The voice of rage

Now that the initial furor over Michael Richards’ outburst has faded, I’ve had a bit of time to think about it a little — and Mel Gibson’s idiocy, and similar things. And I have a theory of my own that I’d like to toss out.

Some people say that, especially in Gibson’s case, “in vino veritas” — that these outbursts reveal much about the inner workings of these two men’s minds and show that they had such hateful thoughts and feelings within them, and the incidents merely brought them to the surface.

I’m not sure.

I’m no expert on psychology, but it seems to me that the common element in both is anger. Rage. Fury.
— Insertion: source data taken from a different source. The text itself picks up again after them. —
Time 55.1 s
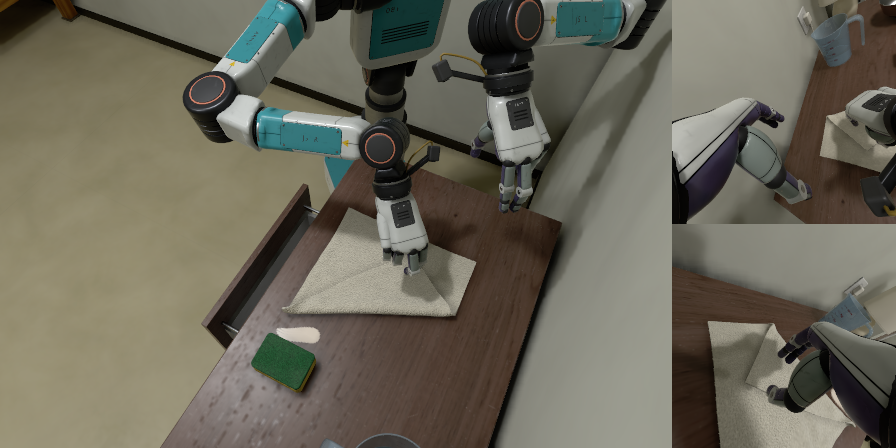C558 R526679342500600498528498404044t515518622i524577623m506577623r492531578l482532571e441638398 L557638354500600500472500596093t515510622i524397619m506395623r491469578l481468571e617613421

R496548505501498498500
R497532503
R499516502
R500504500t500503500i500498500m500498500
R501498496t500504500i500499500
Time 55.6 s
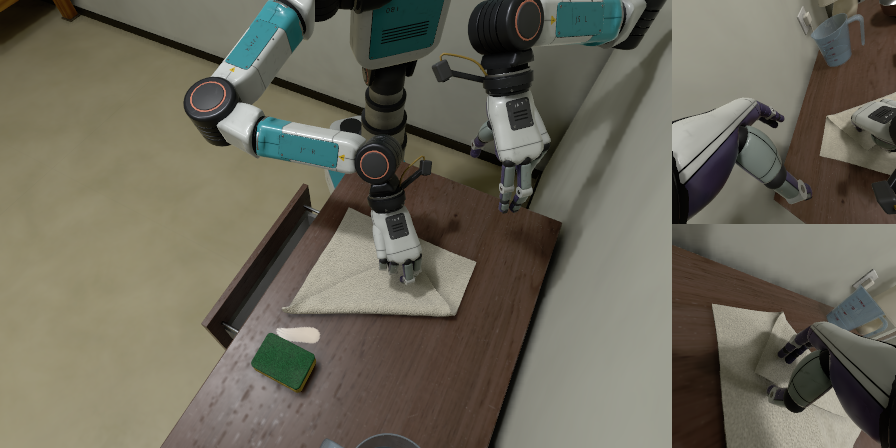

In that state, the most important thing to the inflamed mind: not speaking truth, but lashing out. Hitting. Hurting the target of your fury — or whoever is convenient — as badly as you can. Whether true or not, whether an accurate representation of your true feelings or not, the most important thing is to cause pain and suffering.

In Gibson’s case, there is the added factor of his father’s anti-Semitism. This means that anti-Jewish venom and rhetoric is something with which he’s intimately familiar. So those were probably the words of anger and hate that sprang to his booze-addled mind. His treatment of the female officer — “sugartits” — adds to this theory.
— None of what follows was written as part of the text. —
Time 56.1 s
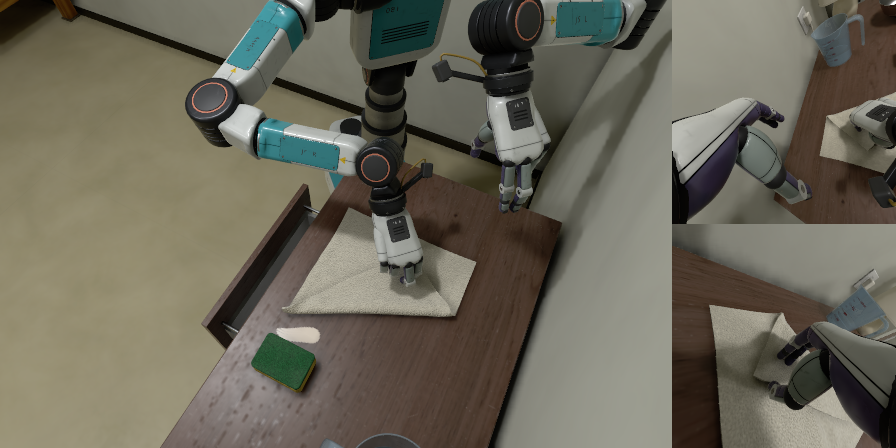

In Richards’ case, he was being antagonized and hassled by two men. The two most noticable things about them, from his perspective, was that they were assholes and black. He can’t tell much else about them — he had no clue who they were, what they did for a living, what their families were like, where they were from, their personal histories, none of the other things that we use when we verbally attack people. All he had to go on was their behavior towards him and their appearance — so that’s what he used. And he was so disconcerted and so blinded by his own fury that he latched on to that one element and tried to use it to strike back at them.

Now, I’m no “Seinfeld” fan. I don’t think I’ve ever seen more than a half a dozen episodes, and they didn’t do much for me. But Richards had a very major role in one of my favorite movies, and I resent his tainting my enjoyment of that film.

But I don’t think that Richards’ behavior really reveals what a lot of people say it did.